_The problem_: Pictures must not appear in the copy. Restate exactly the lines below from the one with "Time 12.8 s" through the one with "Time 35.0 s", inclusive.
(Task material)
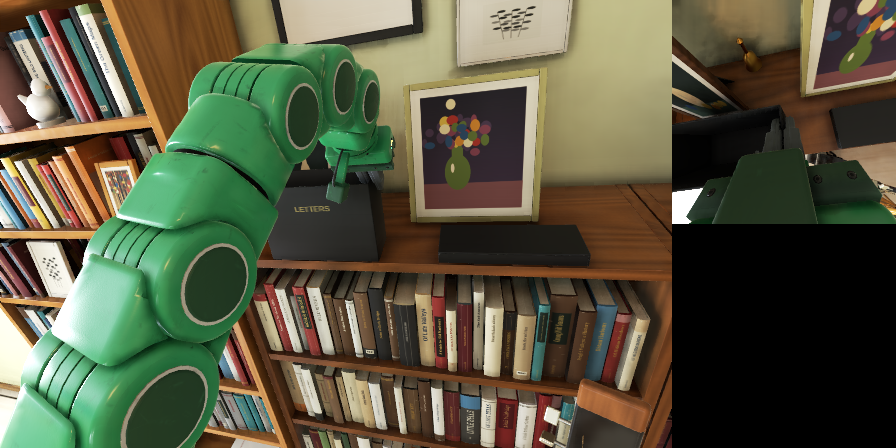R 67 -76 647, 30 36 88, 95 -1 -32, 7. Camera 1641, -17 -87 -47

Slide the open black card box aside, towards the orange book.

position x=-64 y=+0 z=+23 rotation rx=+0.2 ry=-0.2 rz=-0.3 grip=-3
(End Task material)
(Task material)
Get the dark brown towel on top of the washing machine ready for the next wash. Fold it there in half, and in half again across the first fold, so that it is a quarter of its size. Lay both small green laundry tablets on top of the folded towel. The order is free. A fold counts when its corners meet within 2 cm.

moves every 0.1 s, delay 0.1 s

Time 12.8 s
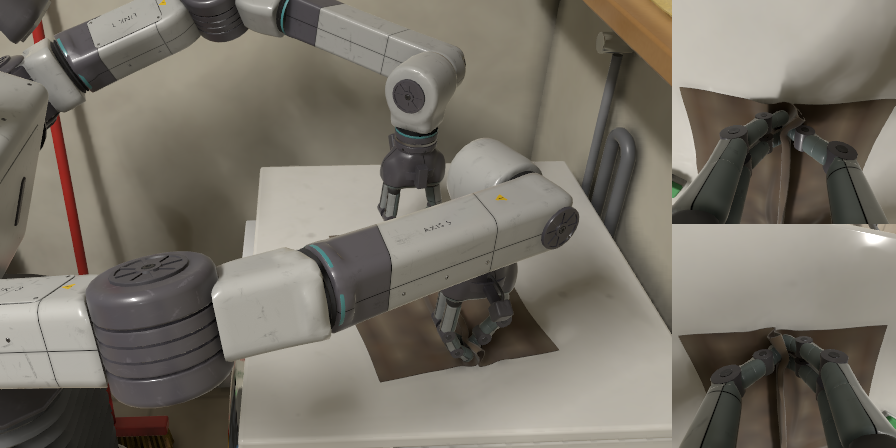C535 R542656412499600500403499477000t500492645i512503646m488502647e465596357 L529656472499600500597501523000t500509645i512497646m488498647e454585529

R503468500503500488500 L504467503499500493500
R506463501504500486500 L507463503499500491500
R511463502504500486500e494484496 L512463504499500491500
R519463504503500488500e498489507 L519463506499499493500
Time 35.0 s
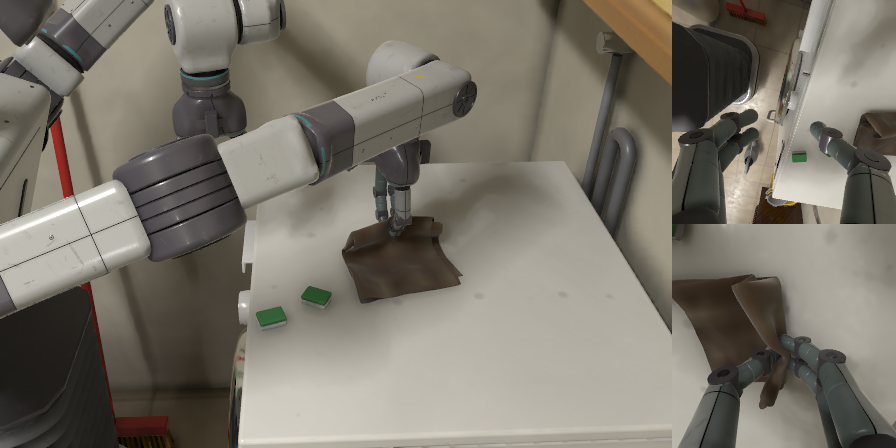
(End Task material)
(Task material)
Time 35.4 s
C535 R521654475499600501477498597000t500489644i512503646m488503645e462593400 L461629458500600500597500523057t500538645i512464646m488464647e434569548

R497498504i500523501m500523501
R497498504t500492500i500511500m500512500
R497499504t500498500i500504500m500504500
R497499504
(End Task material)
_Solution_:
Time 12.8 s
C535 R542656412499600500403499477000t500492645i512503646m488502647e465596357 L529656472499600500597501523000t500509645i512497646m488498647e454585529

R503468500503500488500 L504467503499500493500
R506463501504500486500 L507463503499500491500
R511463502504500486500e494484496 L512463504499500491500
R519463504503500488500e498489507 L519463506499499493500
Time 35.0 s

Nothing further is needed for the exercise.